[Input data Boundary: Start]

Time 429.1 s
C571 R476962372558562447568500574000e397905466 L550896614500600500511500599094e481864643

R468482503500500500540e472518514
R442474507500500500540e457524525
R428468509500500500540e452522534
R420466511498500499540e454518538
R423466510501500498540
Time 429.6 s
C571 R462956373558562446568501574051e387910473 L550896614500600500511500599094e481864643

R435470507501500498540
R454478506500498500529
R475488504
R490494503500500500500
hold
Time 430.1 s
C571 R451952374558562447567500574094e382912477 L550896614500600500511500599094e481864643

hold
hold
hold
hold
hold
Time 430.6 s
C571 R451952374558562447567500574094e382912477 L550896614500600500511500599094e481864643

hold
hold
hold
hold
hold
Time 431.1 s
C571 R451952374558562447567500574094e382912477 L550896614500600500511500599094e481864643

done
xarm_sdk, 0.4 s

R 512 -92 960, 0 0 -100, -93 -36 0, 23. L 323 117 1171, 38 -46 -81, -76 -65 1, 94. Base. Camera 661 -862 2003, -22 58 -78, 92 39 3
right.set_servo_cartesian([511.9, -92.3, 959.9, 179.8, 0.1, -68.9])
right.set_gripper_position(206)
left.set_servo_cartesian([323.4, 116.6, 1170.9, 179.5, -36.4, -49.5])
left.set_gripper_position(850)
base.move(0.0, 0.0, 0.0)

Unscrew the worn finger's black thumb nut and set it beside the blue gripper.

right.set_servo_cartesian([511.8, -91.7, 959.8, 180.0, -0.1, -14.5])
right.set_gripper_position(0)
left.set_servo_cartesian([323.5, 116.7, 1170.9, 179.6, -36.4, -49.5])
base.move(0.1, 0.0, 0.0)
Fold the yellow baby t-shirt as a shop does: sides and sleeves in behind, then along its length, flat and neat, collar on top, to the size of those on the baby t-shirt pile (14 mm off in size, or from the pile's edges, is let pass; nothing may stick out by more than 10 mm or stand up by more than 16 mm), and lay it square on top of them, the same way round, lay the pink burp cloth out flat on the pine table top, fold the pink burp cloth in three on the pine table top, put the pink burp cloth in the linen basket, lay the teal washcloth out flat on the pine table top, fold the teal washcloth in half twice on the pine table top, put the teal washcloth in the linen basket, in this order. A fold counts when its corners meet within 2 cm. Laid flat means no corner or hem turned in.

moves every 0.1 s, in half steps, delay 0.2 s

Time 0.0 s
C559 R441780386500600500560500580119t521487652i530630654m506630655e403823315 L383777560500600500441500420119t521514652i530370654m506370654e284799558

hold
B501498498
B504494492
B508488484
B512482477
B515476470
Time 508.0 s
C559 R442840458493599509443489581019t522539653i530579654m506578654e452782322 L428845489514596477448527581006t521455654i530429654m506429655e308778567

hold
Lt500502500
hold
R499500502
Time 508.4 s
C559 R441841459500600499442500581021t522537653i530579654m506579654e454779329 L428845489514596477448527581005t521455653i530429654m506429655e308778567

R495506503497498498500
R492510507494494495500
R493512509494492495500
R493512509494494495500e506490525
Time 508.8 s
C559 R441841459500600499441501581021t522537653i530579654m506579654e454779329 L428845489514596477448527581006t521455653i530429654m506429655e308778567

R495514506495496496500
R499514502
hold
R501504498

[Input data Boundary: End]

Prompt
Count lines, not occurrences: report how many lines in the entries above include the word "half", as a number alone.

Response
2